Personal information
- Full name: William Fletcher Hall
- Born: 22 March 1853 Lindfield, Sussex, England
- Died: 1 November 1911 (aged 58) East Grinstead, Sussex, England
- Batting: Unknown
- Bowling: Unknown

Domestic team information
- 1874: Sussex

Career statistics
| Competition | First-class |
| Matches | 1 |
| Runs scored | 19 |
| Batting average | 9.50 |
| 100s/50s | –/– |
| Top score | 18 |
| Balls bowled | 100 |
| Wickets | 1 |
| Bowling average | 57.00 |
| 5 wickets in innings | – |
| 10 wickets in match | – |
| Best bowling | 1/57 |
| Catches/stumpings | 1/– |
- Source: Cricinfo, 16 December 2011

= William Hall (cricketer, born 1853) =

English cricketer

William Fletcher Hall (22 March 1853 - 1 November 1911) was an English cricketer. Hall's batting and bowling styles are unknown. He was born at Lindfield, Sussex.
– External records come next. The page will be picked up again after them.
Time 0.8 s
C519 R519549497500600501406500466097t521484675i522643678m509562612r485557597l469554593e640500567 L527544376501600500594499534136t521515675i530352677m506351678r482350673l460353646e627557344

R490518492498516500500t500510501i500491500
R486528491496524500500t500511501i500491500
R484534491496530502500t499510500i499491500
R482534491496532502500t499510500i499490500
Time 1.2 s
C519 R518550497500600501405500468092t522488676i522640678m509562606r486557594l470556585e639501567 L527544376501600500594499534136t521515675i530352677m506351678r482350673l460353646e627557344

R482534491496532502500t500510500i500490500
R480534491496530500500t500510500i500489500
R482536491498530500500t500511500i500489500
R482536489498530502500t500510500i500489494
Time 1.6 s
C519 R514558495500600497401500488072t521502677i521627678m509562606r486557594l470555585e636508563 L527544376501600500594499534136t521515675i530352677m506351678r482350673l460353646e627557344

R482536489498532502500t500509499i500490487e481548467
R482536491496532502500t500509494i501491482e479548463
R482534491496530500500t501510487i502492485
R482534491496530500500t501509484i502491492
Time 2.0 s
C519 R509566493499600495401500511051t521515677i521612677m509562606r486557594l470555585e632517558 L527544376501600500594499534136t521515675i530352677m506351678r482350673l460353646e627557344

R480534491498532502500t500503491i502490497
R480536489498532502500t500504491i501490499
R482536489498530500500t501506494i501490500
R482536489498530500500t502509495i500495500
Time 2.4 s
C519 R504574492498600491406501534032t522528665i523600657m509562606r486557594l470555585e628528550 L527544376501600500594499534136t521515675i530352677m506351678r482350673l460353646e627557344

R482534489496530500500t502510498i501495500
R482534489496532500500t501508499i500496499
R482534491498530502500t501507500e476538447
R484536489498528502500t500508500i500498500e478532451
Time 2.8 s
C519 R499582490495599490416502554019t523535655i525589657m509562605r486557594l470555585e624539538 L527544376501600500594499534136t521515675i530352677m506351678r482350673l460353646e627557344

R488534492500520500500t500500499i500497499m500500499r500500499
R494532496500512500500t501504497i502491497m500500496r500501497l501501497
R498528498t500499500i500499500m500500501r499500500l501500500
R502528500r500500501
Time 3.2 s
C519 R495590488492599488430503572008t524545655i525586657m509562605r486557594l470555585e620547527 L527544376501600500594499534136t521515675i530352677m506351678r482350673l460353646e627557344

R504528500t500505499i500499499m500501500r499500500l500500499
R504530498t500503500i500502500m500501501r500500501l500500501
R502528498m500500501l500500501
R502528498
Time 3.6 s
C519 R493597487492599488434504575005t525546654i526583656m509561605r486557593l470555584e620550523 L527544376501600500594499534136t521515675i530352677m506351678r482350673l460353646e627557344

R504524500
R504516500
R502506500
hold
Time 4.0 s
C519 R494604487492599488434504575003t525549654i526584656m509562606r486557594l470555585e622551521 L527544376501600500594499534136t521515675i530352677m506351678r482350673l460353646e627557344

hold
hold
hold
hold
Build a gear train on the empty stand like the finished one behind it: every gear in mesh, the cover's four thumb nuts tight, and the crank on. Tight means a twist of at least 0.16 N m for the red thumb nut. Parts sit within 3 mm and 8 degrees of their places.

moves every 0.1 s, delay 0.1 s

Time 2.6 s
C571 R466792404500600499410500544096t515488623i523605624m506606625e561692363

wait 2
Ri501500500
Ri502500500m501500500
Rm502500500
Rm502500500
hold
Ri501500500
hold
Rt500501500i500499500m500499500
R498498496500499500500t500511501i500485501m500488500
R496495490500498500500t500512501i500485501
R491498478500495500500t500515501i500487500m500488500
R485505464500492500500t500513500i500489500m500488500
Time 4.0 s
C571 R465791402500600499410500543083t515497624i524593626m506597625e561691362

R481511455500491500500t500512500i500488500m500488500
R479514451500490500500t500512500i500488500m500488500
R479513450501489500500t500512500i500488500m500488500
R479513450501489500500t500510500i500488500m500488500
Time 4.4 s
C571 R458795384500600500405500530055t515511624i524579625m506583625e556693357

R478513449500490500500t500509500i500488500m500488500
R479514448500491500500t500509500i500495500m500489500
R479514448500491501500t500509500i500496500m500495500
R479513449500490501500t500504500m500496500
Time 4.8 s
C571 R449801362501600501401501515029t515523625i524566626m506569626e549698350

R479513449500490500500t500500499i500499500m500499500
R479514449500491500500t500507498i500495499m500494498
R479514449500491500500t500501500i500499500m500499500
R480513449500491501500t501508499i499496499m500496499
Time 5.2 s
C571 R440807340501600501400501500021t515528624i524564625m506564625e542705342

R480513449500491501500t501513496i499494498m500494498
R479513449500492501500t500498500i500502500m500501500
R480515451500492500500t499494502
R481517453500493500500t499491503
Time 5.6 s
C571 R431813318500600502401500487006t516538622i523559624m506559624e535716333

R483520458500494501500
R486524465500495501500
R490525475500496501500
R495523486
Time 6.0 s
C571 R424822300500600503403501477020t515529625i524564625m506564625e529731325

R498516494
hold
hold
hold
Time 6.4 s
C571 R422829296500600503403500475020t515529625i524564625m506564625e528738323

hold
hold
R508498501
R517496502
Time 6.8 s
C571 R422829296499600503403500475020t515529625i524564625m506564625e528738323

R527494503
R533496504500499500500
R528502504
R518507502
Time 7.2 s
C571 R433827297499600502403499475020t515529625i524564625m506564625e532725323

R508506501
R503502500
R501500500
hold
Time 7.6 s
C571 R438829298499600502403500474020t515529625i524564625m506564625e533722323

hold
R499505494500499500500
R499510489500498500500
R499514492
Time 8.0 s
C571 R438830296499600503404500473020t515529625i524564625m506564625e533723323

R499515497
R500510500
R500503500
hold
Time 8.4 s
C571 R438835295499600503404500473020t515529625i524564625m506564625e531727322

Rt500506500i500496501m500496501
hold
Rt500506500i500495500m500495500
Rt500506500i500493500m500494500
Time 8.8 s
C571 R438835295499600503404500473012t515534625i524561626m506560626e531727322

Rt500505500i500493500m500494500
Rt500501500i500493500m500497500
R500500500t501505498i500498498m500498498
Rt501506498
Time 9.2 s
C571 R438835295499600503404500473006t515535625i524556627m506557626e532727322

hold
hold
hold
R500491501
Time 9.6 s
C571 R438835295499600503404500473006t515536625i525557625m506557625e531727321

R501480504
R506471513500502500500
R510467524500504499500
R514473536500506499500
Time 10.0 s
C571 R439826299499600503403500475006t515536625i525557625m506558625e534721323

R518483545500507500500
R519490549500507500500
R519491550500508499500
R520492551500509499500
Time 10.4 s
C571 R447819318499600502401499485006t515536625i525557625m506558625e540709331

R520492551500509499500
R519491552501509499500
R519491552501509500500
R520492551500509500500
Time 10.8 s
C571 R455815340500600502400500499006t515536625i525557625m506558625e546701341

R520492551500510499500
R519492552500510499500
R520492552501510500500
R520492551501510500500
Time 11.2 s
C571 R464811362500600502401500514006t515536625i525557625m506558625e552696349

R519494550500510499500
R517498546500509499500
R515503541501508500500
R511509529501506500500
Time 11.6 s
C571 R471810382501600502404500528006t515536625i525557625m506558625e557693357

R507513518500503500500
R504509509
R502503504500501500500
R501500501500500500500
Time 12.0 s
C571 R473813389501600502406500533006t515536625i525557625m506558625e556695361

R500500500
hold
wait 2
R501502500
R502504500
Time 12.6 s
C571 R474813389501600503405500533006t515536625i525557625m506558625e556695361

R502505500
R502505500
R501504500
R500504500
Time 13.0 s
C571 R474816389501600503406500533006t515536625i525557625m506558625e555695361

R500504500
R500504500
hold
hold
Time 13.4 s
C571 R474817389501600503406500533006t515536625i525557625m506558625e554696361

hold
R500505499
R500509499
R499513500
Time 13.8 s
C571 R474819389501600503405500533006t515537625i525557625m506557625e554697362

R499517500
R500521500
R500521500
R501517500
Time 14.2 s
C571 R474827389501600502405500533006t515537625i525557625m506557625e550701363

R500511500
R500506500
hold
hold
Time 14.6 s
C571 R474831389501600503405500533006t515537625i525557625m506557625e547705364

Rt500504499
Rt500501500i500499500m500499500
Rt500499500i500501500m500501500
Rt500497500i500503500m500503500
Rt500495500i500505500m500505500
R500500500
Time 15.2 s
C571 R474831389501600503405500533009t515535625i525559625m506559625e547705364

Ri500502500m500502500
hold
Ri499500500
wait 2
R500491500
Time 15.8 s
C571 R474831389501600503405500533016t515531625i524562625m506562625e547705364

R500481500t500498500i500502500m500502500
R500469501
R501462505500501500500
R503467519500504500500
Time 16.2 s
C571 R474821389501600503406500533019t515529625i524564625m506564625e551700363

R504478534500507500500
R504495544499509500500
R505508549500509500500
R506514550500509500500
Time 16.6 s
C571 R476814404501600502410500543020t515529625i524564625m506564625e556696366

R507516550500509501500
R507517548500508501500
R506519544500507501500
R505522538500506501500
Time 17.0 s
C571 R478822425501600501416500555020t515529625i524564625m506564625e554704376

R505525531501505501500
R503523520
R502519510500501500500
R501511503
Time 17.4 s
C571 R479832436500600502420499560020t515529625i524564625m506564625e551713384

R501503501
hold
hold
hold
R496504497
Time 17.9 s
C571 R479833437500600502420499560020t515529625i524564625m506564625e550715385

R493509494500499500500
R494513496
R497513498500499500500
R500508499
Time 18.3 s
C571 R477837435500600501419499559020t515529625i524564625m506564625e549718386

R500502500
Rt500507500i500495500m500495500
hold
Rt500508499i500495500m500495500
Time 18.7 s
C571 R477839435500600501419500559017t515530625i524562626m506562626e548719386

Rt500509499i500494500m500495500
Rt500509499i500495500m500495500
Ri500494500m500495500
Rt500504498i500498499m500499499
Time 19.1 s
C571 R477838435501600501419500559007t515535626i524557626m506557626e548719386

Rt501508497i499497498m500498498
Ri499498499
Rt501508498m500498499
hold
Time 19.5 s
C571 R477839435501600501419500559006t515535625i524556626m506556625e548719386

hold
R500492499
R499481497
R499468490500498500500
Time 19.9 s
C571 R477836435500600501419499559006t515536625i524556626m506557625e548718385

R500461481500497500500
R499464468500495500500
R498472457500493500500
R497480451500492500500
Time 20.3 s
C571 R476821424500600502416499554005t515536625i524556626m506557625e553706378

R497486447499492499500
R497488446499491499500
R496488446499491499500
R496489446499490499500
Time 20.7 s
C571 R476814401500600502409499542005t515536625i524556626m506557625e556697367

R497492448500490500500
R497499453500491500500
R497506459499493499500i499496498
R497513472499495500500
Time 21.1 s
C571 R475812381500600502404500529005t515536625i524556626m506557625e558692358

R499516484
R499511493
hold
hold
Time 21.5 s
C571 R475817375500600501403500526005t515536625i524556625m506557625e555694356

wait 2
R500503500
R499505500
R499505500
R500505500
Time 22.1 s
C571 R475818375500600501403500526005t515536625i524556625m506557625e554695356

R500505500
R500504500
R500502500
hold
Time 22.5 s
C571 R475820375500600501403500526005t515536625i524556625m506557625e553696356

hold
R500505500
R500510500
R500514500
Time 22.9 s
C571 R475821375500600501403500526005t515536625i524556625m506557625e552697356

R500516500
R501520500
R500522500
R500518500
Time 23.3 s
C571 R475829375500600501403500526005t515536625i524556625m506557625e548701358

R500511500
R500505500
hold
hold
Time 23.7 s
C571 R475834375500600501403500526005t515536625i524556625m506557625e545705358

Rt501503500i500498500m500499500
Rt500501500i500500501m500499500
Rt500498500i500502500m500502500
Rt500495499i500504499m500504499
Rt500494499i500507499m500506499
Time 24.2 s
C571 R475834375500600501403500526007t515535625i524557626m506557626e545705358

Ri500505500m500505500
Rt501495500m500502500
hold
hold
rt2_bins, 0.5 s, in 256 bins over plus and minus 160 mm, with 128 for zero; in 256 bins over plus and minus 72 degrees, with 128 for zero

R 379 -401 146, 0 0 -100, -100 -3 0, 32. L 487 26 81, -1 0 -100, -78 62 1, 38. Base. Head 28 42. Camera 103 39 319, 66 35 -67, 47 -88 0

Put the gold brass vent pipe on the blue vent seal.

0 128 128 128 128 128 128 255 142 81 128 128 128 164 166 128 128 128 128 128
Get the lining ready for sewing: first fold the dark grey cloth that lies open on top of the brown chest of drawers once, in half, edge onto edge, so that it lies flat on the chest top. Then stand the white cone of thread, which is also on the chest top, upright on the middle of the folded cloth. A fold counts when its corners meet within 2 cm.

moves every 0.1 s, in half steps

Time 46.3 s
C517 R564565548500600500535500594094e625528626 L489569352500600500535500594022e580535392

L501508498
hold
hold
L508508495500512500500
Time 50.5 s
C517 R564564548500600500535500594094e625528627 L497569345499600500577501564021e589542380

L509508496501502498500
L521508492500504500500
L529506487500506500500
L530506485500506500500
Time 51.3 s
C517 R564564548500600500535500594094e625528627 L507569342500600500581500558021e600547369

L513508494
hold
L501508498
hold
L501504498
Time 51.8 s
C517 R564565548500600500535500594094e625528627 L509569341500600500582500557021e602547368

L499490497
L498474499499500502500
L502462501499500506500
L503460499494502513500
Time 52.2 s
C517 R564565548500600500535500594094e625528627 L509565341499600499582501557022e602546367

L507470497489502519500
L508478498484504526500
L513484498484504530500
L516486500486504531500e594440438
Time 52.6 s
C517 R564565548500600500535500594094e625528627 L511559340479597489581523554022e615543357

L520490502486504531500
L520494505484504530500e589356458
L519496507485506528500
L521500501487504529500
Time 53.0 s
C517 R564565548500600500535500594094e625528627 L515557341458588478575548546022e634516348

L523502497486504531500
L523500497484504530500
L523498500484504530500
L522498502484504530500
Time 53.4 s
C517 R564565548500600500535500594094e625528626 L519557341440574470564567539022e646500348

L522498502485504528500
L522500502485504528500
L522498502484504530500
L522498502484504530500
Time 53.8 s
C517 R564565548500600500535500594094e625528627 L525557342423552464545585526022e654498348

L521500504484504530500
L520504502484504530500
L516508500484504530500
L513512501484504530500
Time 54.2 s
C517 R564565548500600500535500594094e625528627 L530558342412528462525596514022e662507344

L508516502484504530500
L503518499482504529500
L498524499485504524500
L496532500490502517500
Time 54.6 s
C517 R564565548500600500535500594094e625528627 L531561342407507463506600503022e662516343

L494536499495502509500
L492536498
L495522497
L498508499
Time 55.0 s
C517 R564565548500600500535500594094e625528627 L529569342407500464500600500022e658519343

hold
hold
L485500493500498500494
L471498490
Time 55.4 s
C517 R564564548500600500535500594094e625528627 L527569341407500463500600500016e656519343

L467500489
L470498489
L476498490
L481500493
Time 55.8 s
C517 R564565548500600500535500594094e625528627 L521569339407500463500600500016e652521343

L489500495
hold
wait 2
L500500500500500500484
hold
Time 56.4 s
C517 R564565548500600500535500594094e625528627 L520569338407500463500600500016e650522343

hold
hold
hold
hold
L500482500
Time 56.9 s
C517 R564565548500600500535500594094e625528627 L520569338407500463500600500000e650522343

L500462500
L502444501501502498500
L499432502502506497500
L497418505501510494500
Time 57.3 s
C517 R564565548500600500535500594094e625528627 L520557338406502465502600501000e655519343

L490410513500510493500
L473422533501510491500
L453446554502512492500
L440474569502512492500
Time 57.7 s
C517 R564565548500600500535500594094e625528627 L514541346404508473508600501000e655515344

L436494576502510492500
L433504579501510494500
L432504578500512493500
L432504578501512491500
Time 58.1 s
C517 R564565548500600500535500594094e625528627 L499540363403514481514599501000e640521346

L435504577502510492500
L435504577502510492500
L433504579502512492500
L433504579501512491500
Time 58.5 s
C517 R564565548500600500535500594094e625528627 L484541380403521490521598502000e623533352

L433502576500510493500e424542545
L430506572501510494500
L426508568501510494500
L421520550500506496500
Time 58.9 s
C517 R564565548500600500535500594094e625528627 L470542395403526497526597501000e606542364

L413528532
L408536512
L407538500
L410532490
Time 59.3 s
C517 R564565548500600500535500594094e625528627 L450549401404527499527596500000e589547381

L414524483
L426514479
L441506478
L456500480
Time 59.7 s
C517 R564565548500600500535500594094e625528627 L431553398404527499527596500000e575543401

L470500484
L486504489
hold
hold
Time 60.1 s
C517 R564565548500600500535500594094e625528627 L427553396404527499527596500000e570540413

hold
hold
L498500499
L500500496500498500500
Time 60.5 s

Hall made a single first-class appearance for Sussex against Gloucestershire at the County Ground, Hove in 1874. Hall took the wicket of Edward Knapp in Gloucestershire's first-innings, finishing with figures of 1/57 from 25 overs. In Sussex's first-innings, he was dismissed for a single run by Fred Grace. Having made 231 in response to Gloucestershire's 381, Sussex were forced to follow-on and in their second-innings he was dismissed for 18 by W. G. Grace, with his the final wicket to fall in Sussex's total of 148. Gloucestershire won by an innings and 2 runs. This was his only major appearance for Sussex.

He died at East Grinstead, Sussex on 1 November 1911.